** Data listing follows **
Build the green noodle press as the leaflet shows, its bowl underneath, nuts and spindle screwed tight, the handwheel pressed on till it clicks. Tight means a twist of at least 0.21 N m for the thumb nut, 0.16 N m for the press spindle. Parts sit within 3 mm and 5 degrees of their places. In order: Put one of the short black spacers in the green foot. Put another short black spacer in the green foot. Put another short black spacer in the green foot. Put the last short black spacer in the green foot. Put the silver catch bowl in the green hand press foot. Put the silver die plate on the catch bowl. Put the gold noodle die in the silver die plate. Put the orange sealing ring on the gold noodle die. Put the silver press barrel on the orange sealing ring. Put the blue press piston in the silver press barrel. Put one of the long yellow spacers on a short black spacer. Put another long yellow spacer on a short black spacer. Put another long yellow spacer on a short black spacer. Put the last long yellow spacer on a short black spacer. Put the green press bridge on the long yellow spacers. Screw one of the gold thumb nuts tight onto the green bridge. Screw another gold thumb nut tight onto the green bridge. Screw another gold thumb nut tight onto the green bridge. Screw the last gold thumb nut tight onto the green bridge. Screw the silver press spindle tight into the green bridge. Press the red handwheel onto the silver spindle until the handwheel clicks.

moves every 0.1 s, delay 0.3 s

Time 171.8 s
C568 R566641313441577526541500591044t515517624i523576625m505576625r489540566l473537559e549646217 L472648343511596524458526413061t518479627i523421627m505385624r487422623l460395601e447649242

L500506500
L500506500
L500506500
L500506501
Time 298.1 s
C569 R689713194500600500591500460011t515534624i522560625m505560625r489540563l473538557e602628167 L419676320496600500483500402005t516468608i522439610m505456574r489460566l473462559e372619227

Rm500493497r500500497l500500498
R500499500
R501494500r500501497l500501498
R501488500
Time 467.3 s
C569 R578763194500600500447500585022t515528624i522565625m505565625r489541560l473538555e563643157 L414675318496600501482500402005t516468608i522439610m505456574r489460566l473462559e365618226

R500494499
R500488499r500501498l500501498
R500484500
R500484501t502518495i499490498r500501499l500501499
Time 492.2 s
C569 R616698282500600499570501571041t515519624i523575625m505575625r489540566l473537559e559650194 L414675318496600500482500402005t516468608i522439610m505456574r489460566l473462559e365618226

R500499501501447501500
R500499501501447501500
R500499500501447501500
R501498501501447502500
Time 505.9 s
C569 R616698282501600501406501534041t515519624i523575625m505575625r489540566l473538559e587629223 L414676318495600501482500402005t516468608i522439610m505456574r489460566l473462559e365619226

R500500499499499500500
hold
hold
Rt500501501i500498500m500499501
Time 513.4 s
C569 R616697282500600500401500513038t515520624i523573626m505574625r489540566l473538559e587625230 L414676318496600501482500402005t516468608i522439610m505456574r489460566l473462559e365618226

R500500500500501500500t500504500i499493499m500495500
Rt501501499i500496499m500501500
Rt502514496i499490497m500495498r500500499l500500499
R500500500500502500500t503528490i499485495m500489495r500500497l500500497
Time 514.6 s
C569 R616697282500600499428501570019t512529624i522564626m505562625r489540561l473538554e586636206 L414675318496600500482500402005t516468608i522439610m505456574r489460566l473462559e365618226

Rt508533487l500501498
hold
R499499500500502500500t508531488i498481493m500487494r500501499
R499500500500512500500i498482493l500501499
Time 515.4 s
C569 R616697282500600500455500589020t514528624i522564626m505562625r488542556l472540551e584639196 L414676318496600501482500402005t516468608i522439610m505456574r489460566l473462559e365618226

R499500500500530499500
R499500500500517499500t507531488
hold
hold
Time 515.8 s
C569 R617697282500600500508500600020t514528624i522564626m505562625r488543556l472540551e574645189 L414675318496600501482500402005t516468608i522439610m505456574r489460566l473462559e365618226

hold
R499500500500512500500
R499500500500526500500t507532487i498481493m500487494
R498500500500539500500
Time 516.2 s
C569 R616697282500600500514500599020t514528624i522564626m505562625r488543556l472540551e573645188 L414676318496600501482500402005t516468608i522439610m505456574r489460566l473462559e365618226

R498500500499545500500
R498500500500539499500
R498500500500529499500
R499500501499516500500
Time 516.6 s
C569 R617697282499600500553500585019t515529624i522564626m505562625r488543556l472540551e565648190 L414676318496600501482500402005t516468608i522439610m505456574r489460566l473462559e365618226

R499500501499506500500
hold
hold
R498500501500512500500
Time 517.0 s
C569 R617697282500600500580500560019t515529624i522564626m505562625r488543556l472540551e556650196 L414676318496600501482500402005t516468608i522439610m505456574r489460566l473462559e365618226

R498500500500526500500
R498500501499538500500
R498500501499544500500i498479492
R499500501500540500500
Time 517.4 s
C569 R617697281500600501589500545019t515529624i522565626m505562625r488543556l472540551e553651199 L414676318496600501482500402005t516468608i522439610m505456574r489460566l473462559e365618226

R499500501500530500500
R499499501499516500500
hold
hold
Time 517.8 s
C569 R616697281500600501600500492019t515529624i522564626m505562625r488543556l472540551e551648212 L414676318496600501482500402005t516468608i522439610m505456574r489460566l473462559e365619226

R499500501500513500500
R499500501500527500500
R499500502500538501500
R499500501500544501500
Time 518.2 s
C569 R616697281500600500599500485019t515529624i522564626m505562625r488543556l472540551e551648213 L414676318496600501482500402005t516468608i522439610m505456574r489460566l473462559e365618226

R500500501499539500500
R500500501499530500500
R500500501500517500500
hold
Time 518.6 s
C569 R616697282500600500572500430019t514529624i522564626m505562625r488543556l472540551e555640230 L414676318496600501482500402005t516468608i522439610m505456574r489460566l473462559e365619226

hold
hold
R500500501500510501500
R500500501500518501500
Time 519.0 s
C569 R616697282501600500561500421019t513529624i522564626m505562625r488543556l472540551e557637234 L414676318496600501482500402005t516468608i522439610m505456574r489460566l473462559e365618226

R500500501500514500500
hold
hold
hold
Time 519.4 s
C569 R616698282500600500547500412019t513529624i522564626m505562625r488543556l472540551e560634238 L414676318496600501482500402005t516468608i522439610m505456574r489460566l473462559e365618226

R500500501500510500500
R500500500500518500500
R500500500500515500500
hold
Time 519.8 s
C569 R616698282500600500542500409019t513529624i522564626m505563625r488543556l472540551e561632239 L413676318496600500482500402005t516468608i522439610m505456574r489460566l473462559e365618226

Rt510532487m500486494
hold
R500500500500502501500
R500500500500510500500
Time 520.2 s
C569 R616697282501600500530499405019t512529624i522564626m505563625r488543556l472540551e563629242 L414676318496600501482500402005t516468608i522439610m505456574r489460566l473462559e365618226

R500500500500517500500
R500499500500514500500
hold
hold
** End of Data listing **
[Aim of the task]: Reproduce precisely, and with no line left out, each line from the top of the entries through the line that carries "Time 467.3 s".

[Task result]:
Build the green noodle press as the leaflet shows, its bowl underneath, nuts and spindle screwed tight, the handwheel pressed on till it clicks. Tight means a twist of at least 0.21 N m for the thumb nut, 0.16 N m for the press spindle. Parts sit within 3 mm and 5 degrees of their places. In order: Put one of the short black spacers in the green foot. Put another short black spacer in the green foot. Put another short black spacer in the green foot. Put the last short black spacer in the green foot. Put the silver catch bowl in the green hand press foot. Put the silver die plate on the catch bowl. Put the gold noodle die in the silver die plate. Put the orange sealing ring on the gold noodle die. Put the silver press barrel on the orange sealing ring. Put the blue press piston in the silver press barrel. Put one of the long yellow spacers on a short black spacer. Put another long yellow spacer on a short black spacer. Put another long yellow spacer on a short black spacer. Put the last long yellow spacer on a short black spacer. Put the green press bridge on the long yellow spacers. Screw one of the gold thumb nuts tight onto the green bridge. Screw another gold thumb nut tight onto the green bridge. Screw another gold thumb nut tight onto the green bridge. Screw the last gold thumb nut tight onto the green bridge. Screw the silver press spindle tight into the green bridge. Press the red handwheel onto the silver spindle until the handwheel clicks.

moves every 0.1 s, delay 0.3 s

Time 171.8 s
C568 R566641313441577526541500591044t515517624i523576625m505576625r489540566l473537559e549646217 L472648343511596524458526413061t518479627i523421627m505385624r487422623l460395601e447649242

L500506500
L500506500
L500506500
L500506501
Time 298.1 s
C569 R689713194500600500591500460011t515534624i522560625m505560625r489540563l473538557e602628167 L419676320496600500483500402005t516468608i522439610m505456574r489460566l473462559e372619227

Rm500493497r500500497l500500498
R500499500
R501494500r500501497l500501498
R501488500
Time 467.3 s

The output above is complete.